Exhibition (2011–2020)

Volcano House was a geology exhibition in Reykjavík, Iceland, operating from 2011 to 2020 and located at Tryggvagata 11.
The exhibition gave a brief overview of Iceland's geological history and volcanic systems. Every hour the Volcano House showed two documentaries, one about the volcanic eruption of Eyjafjallajökull in 2010 and one about the volcanic eruption in the Westman Islands in 1973. The mission of Volcano House was to give visitors a glimpse of the reality of living in Iceland, where volcanoes and earthquakes are a part of daily life.

Admission to the geology exhibition was free, but the documentary film required paid tickets.

==History==
Volcano House was established in 2011 by the siblings Hörður Gunnarsson, Þórir Gunnarsson, Svavar Gunnarsson, Dagbjört
Gunnarsdóttir and their families.
According to the official website, the Volcano House closed "indefinitely" as of January 15, 2020.

Dóra Magnúsdóttir was the general manager of Volcano House. Dóra is a Geographer with 25 years of experience in Icelandic tourism. Other staff members were for example Geologists, Geographers and tour guides.

==Exhibition==
A brief synopsis of Iceland's geological history and volcanic system were displayed in the Volcano House, together with photographs of the volcanic eruptions and other aspects of Icelandic nature. Volcano House offered a hands-on geology exhibition where guests could handle various samples of pumice, ash and lava from Icelandic volcanoes, for example ash from Eyjafjallajökull and Grímsvötn and pumice from Hekla. A collection of semi-precious rocks and minerals from around the country were also on display, and were available for purchase. Rocks on display were for example Jaspis, Opal, Obsidian, Rock crystal and Iceland spar. Volcano House offered guidance and information throughout the exhibit.

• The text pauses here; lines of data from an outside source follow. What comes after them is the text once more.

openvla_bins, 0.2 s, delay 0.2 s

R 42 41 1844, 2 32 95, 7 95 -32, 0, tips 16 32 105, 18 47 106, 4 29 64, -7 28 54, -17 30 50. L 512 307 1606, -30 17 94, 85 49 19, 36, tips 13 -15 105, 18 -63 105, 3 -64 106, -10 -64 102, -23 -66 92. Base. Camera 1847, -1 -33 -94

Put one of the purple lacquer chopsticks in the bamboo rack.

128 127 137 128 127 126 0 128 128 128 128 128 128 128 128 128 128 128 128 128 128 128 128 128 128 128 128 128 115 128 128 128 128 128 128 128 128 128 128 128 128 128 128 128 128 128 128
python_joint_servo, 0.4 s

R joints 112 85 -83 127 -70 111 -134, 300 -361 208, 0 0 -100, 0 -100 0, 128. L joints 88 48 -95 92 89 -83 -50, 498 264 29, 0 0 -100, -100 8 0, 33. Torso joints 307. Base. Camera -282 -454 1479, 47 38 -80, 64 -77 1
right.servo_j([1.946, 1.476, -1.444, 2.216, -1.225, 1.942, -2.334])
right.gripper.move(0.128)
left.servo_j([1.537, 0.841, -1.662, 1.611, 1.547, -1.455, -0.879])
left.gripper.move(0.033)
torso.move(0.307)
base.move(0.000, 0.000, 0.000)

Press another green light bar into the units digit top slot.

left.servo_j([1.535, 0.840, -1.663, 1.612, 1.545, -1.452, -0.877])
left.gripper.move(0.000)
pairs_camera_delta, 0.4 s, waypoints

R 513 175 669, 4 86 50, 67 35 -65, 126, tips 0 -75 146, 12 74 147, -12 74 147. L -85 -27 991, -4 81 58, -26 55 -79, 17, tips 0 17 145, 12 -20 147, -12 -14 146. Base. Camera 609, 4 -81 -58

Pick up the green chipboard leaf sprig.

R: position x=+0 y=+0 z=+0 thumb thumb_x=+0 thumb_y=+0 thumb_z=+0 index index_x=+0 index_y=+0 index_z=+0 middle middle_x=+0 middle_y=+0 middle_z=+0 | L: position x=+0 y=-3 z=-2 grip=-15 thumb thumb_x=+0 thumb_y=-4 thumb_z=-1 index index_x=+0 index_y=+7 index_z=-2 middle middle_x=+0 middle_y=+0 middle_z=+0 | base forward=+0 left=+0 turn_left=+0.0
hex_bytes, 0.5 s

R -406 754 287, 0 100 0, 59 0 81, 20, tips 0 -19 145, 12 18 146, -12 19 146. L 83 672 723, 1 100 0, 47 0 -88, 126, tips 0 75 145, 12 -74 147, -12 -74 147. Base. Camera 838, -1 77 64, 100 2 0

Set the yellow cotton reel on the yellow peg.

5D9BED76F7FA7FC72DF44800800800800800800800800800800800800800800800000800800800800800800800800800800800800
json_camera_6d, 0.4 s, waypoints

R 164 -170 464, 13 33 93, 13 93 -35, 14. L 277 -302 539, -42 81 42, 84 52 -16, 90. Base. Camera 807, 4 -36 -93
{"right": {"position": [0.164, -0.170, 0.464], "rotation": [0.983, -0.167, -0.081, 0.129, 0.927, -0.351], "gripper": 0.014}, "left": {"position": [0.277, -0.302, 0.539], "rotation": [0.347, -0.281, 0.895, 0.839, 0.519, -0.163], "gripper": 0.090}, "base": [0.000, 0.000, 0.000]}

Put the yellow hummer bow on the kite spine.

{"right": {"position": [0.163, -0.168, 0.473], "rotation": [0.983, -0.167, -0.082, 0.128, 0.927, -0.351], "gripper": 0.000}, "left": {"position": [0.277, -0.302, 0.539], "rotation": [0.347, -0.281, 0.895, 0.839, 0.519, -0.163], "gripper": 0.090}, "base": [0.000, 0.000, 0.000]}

The interior design of the exhibition was intended to evoke the style of 1973, the year when the volcanic eruption in Heimaey in the Westman Islands occurred.

===Cinema===
The Volcano House cinema presented two documentaries covering two of the most powerful volcanic eruptions that have occurred in Iceland over the last 40 years - the 1973 eruption in Heimaey on the Westman Islands, and the 2010 eruption of Eyjafjallajökull in South Iceland. The documentaries were exclusively made for Volcano House. Each screening was about 55 minutes and started with a short personal introduction on Volcanology in Iceland. The films were shown every hour from 09:00 to 21:00. The films were also available in German, French and Icelandic. In the summertime the films were shown in German and French but from September until May they were shown in other languages upon request.